Wirtschaftsführer fordern Reformen: Frust über Bürokratie und Energiekosten wächst
Sylke SchmiedtWirtschaftsführer fordern Reformen: Frust über Bürokratie und Energiekosten wächst
Deutsche Wirtschaftsführer zeigen sich zunehmend frustriert, da der wirtschaftliche Druck steigt. Der Bundesverband der Deutschen Industrie (BDI) warnt vor einer Verschlechterung der Stimmung und führt hohe Energiekosten, hohe Steuern und übermäßige Bürokratie als Gründe an. Da in diesem Jahr kein industrielles Wachstum mehr erwartet wird, fordern Unternehmen dringend Reformen und klarere Vorgaben von der Regierung.

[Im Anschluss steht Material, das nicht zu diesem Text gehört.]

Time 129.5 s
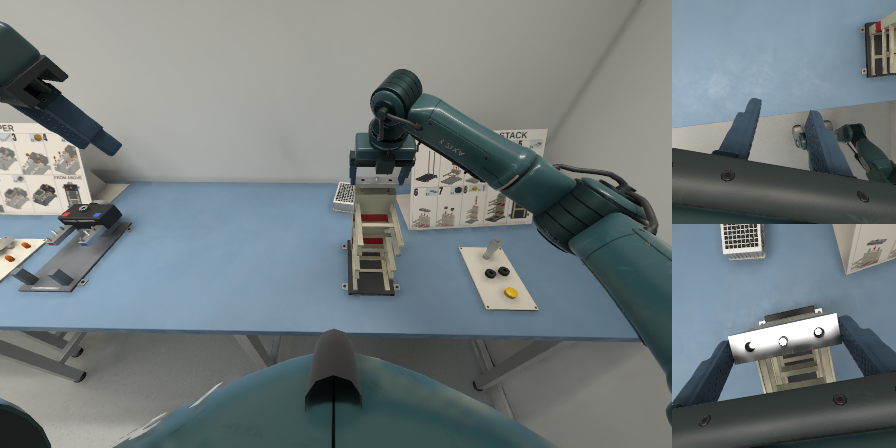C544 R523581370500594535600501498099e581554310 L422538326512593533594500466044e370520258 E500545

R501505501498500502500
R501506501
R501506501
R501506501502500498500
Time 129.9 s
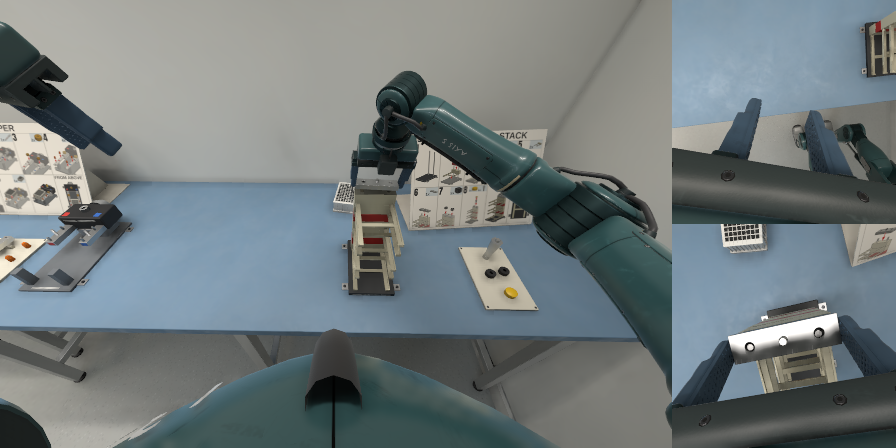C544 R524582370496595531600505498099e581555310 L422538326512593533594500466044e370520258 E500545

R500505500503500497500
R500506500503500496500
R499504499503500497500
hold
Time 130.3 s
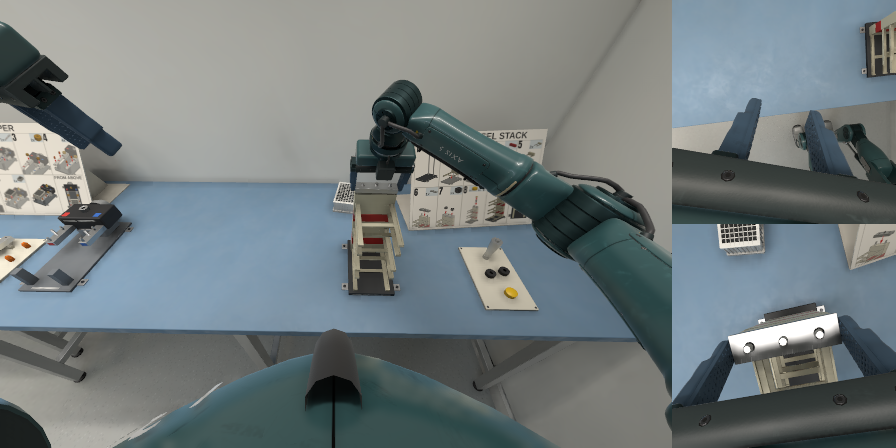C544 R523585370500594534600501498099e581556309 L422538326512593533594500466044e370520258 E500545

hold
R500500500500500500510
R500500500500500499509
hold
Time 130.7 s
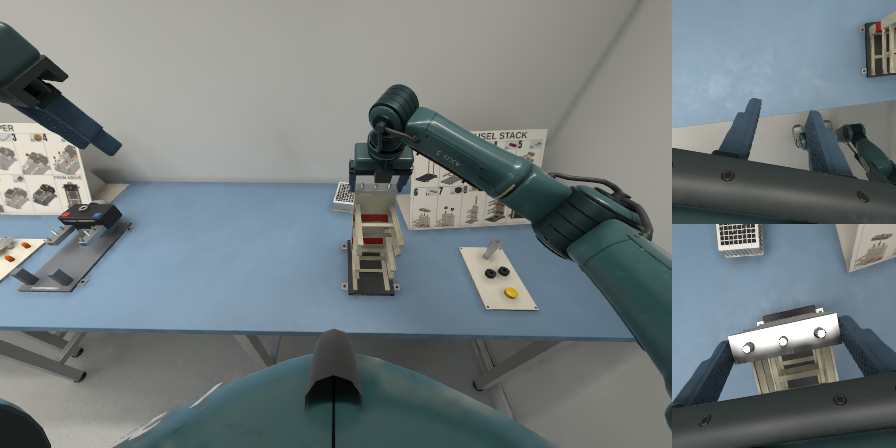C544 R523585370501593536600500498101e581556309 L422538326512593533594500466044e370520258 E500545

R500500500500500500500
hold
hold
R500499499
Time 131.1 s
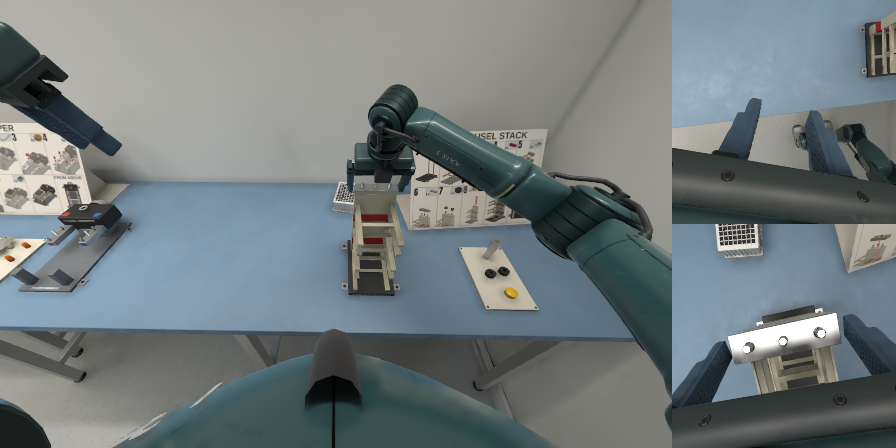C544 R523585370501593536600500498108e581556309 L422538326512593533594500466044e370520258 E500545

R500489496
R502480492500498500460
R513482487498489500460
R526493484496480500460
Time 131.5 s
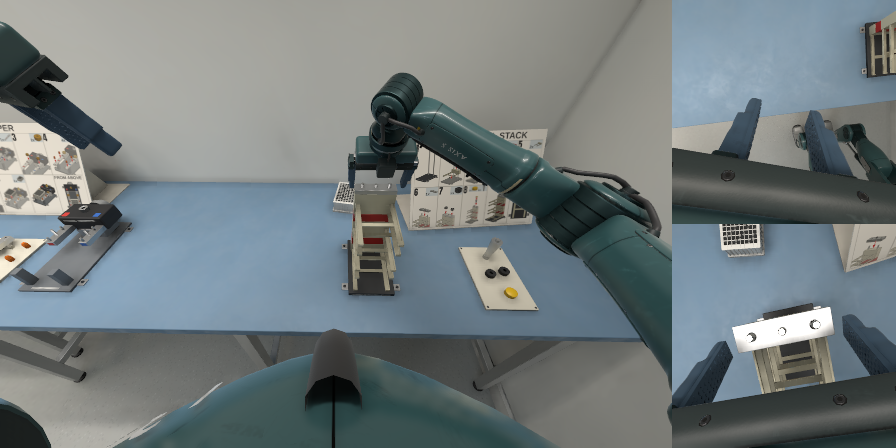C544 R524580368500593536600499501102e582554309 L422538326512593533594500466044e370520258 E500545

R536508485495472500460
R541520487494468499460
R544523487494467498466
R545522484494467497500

Das Ostdeutsche Wirtschaftsforum, das vom 31. Mai bis 2. Juni in Bad Saarow stattfindet, wird täglich rund 350 Vertreter aus der Wirtschaft zusammenbringen. Zu den Teilnehmern zählen Bundeskanzler Friedrich Merz, Wirtschaftsministerin Katherina Reiche sowie die Ministerpräsidenten von Sachsen-Anhalt, Mecklenburg-Vorpommern und Brandenburg. Ziel der Veranstaltung ist es, die aktuelle Reformagenda voranzutreiben und gleichzeitig mögliche Chancen für die Industrie trotz der anhaltenden Herausforderungen aufzuzeigen.
BDI-Hauptgeschäftsführer Holger Lösch übt scharfe Kritik an der gegenwärtigen Lage. Die Unternehmen seien „tief entmutigt, ja sogar frustriert“, so Lösch, der der Regierung vorwirft, es an einer klaren Vision zu mangeln. „Wohin steuert das Land? Was ist unser Ziel?“ fragte er und forderte von den Politikern einen deutlicher erkennbaren Fahrplan.
Lösch warnte zudem vor den Risiken ausbleibender Reformen – besonders in einem Wahljahr. Der BDI setzt sich für mehr Flexibilität ein, um Innovation und Investitionen zu fördern, und argumentiert, dass überbordende Regulierung den Fortschritt hemme. Ohne spürbare Veränderungen befürchtet der Verband einen weiteren wirtschaftlichen Niedergang.
Die Konferenz findet zu einem entscheidenden Zeitpunkt für die deutsche Industrie statt, die mit steigenden Kosten und regulatorischen Hürden kämpft. Im Mittelpunkt der Diskussionen stehen Maßnahmen zur Entlastung der Unternehmen und die Schaffung eines förderlicheren Umfelds für Wachstum. Die Ergebnisse könnten die politischen Weichenstellungen der kommenden Monate prägen, während die Verantwortlichen versuchen, Reformforderungen mit wirtschaftlicher Stabilität in Einklang zu bringen.